仮にゴブリン共の戦力が想像以上であったのなら、そのまま自分の手柄にし、想定以下ならビルディに責任を擦り付ければいい、とブルク・ハルトは考えた。
「早く本国に知らせろ、ビルディ!!」
「はっ、了解いたしました」
そう言うと、ビルディは一礼し、退出した。ドアを閉めると一人呟く。
「想像以上に腐っているな、、まぁ、後で処罰されるのは自分だというのに、せいぜい首でも洗っておけ。ブルク・ハルト閣下、、」
ニヤリともせず、早馬を出すため混乱する外へと向かった。
「テメーふざけるな!!コレは大事な商品だ。捨てるなんて出来るかぁ!!!」
「命あっての物種って知ってるかオッサン!!ちょっ離せ、追い付かれるぞ」
アルドとゼニスキーは荷物を引っ張り合う。筋肉質なアルドは見た目通り力が強い、しかしゼニスキーはその力をもはねのける。それは執念か其れとも元々力が人並み外れて強かったのか。
「ハァハァ、なんつー力だよ。あんた本当に商人か?」
「駄目ですよ。ゼニスキーさんはお金が絡むと物凄い力を発揮しますから」
馬車を操縦していたエルフの少年はヤレヤレと両手を挙げて、ため息混じりに呟いた。ゼニスキーはまるで狼のようにガルルッとアルドを威嚇する。仕方がないとアルドは積み荷から手をはなし槍を構える。
「もういい。砦も近い援軍が直に、、」
アルドは砦を見ると、砦から蜘蛛の子を散らすように商人達が逃げだしていた。砦を通り過ぎるまでには全員逃げれそうだが、問題なのは砦にいるはずの兵士達に動きがない事だった。

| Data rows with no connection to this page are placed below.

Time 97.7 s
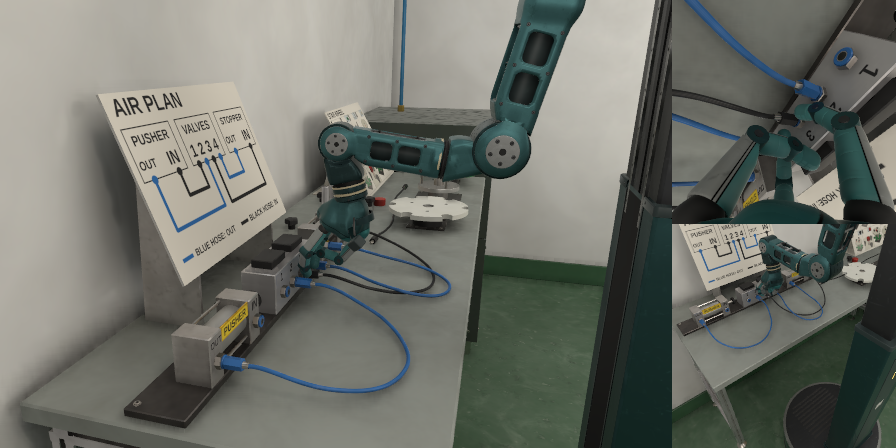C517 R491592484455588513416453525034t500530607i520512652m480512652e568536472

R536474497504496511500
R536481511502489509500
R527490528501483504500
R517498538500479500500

「籠城か。どうやら援軍は期待できそうに無いが、立て籠もるよりは逃げた方が生き残る確率は高いだろうに見誤ったな」
アルドはまたも追い付いてきたゴブリンを一線し命を奪うと、頭をポリポリとかく。前方の砦から商人達がすべて逃げ出し、最後尾にアルド達の馬車が追い付いた。
「おい見て見ろ」
ゼニスキーは通り過ぎ後方になった砦を指差す。ゴブリンの群が馬車を離れる、アルドもそちらに視線を向ける、その先の砦には無数のゴブリンが向かっていた。

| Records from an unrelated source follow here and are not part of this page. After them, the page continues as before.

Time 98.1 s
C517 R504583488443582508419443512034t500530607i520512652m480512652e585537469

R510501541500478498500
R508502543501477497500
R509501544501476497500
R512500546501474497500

「多分だが、砦の奴らは駄目だな。奴らの怪力の前には砦のちゃちな扉なんぞ、藁みたいなもんだ」
まさしくその通りで、砦ほあれよあれよとゴブリンな囲まれ逃げ場すらなくなった。砦にいたもの達は全滅だろうとアルドは思っていると、前方から単騎駆けの衛兵がスピードを落とし、アルド達に話しかけてきた。
「私は関所警備副隊長ビルディ、ここの主人は誰だ。話がしたいのだが、君か?」
「そいつはただの旅人だ。この馬車の主人はこのゼニスキーだぜ。衛兵さん」
ゼニスキーが身を乗り出す。衛兵は兜を被っているのでよく顔が見えなかったが、2枚目に分類できるほどには整った顔立ちで、浅黒い肌が魅力的な野性味ある男だった。筋肉の付き方や物腰からはかなりの使い手であるとアルドは値踏みした。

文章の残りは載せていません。